FACTOID - A New Dataset for Identifying Misinformation Spreaders and Political Bias

May 25, 2022

LREC Fake news spreader detection Fake news and political bias dataset Reddit dataset Fine-grained annotations

We are super excited to present our paper “FACTOID: A New Dataset for Identifying Misinformation Spreaders and Political Bias” from Flora Sakketou, Joan Plepi, Riccardo Cervero, Henri-Jacques Geiss, Paolo Rosso, Lucie Flek at LREC 2022.

In this work, we present a dataset called FACTOID: a user-level FACtuality and pOlitical bIas Dataset, containing 3.3M Reddit posts from 4,150 users for identifying misinformation spreaders and political bias.

You can download our dataset here.

TLDR;

This dataset is automatically annotated and covers the time period from January 2020 to April 2021 - that is the period before and right after the US presidential elections. In addition to the users’ binary labels regarding their misinformation spreading behavior, it also contains their fine-grained credibility level (very low to very high) and their political bias strength (extreme right to extreme left).

We provide benchmark methods for identifying misinformation spreaders by utilizing the social connections between the users along with their psycho-linguistic features. Through a qualitative analysis, we observed that detecting affective mental processes correlates negatively with right-biased users, and that the openness to experience factor is lower for those who spread fake news.

A more detailed explanation…

What is the focus of our work?

Dissemination of online disinformation is growing
Fact corrections frequently fail and might backfire.
We address this issue at its origin and view the fake news detection task on a user level
We explore misinformation spreading behavior together with political bias

Why is this dataset novel?

This is the first dataset, to the best of our knowledge, that:

Captures both the long-term context of users’ historical posts and the interactions between them.
Contains fine-grained labels of the factuality and political bias both on a post-level and a user-level.

Dataset

Terminology

The term misinformation in our paper is used specifically in the context of politics as an umbrella term that covers:

misinformation: any news that is false or misleading but is not intended as such,
disinformation: any false or misleading information that is spread with the specific intent of deception,
hyperpartisan news: news that might not be entirely false, but they are phrased in a way that satisfies a specific political agenda and
satirical news: any false content that has a humorous intent.

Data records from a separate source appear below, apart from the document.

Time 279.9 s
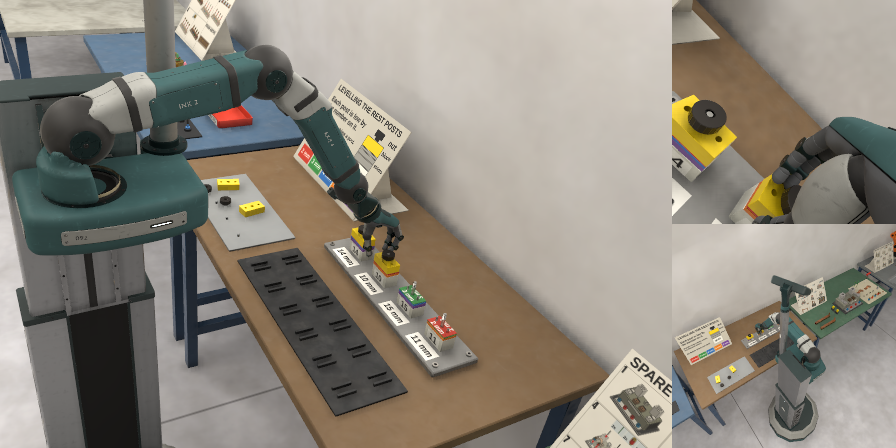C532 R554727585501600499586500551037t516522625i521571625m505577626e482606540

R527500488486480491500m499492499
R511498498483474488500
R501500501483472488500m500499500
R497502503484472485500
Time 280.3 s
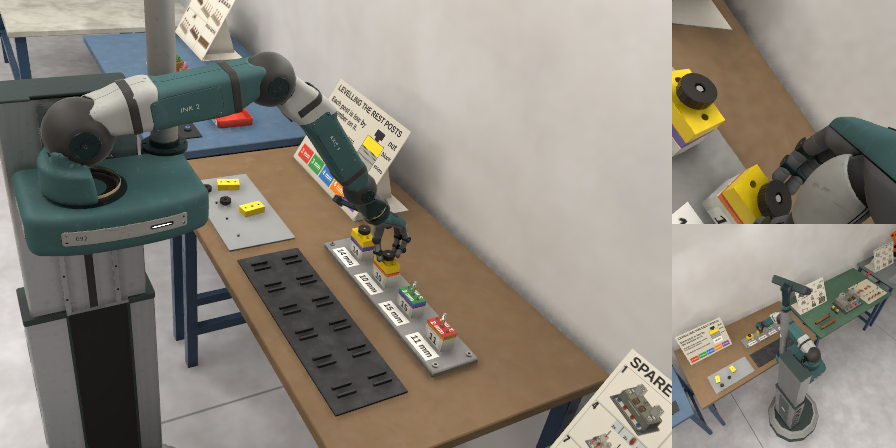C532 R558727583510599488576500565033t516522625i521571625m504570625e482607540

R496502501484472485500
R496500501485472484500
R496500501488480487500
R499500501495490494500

Data Collection and Annotation

We use mediabiasfactcheck.com as the main source for annotated news outlet domains, which offers fine-grained annotations for their factuality level and the political bias. To be considered a disinformation domain, the mediabiasfactcheck label has to be below or at Mixed factuality level or labeled as satire, while the real news domains have to be at least Mostly factual and between Right-Center and Left-Center political bias. In this way, we aggregated 1577 disinformation and 571 real news domains for our ground truth and post-level annotations.

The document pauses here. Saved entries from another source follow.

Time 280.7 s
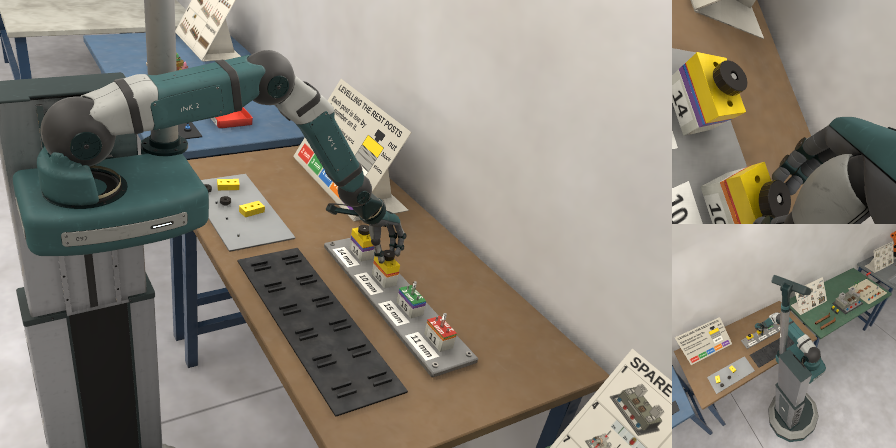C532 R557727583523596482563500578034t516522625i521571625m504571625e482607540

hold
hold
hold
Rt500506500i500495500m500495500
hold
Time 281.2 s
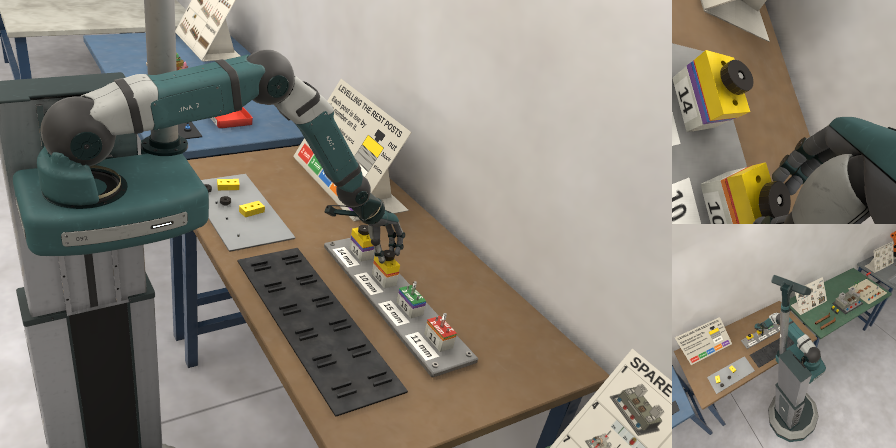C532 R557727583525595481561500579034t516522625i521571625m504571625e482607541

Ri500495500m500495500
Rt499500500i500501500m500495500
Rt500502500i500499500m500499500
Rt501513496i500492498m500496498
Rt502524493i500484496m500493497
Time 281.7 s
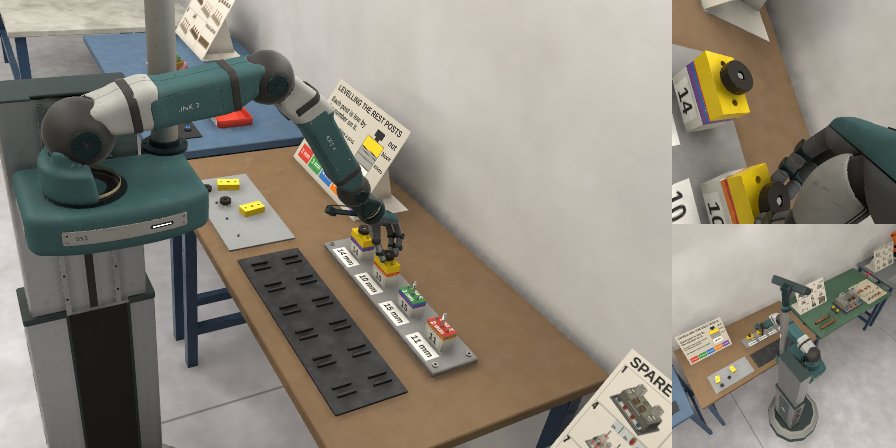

Users were labeled as misinformation spreaders if they had at least two detected misinformation links in their post history, while for being real news spreaders they had to have no shared links from the misinformation list and at least one link posted from the factual news list.

We use an iterative and user-centric approach to collect the data:

We start from a list of 65 subreddits concerning controversial political topics
We performed the first iteration of the URL domain-based extraction to generate a list of Reddit misinformation and real news spreaders.
We collected the complete histories of all the users in said list.
We insert those threads into the database and extract a now larger list of misinformation and real news spreaders.
We repeat this process until a sufficient amount of users is collected.

Data Labels

In addition to the binary separation of users into misinformation spreaders and real news spreaders, each user was annotated with the following factors by calculating the weighted average over a float mapping of the labels from mediabiasfactcheck.com, for a more fine-grained annotation:

Factuality degree
Political bias
Science belief
Satire degree

The Dataset

Dataset statistics

Here are some basic dataset statistics:

Attribute	Statistic
Total number of crawled posts	3.354.450
Total number of users	4150
Total number of posts that contained news sources	78387
Average number of posts per misinformation spreader	1240
Average number of posts per real news spreader	654

The political biases of the users can be looked at: 41.17% of the users that have left wing political bias are misinformation spreaders, while 58.82% of them are real news spreaders. 91.58% of the users that have right wing political bias are fake news spreaders, while only 8.41% of them are real news spreaders

Plot of the factuality factor over political bias of each user:

Number of fake news posts and real news posts associated with the political events from the table below:

Date	Event Description
Feb 5	Trump is acquitted on the charges of abuse of power and obstruction of Congress.
Jul 11	Mail-in votes are encouraged.
Jul 30	Donald Trump threatens to postpone the election if it appears mail-in votes might go against him. (We regard this as if this had happened in August, since the effects of this political event would be still discussed during that month)
Aug 11	Joe Biden chooses Senator Kamala Harris (D-CA) as his running mate (event 1)
Nov 3	2020 United States elections (event 2)
Jan 6	US Capitol is attacked by supporters of Trump (event 3)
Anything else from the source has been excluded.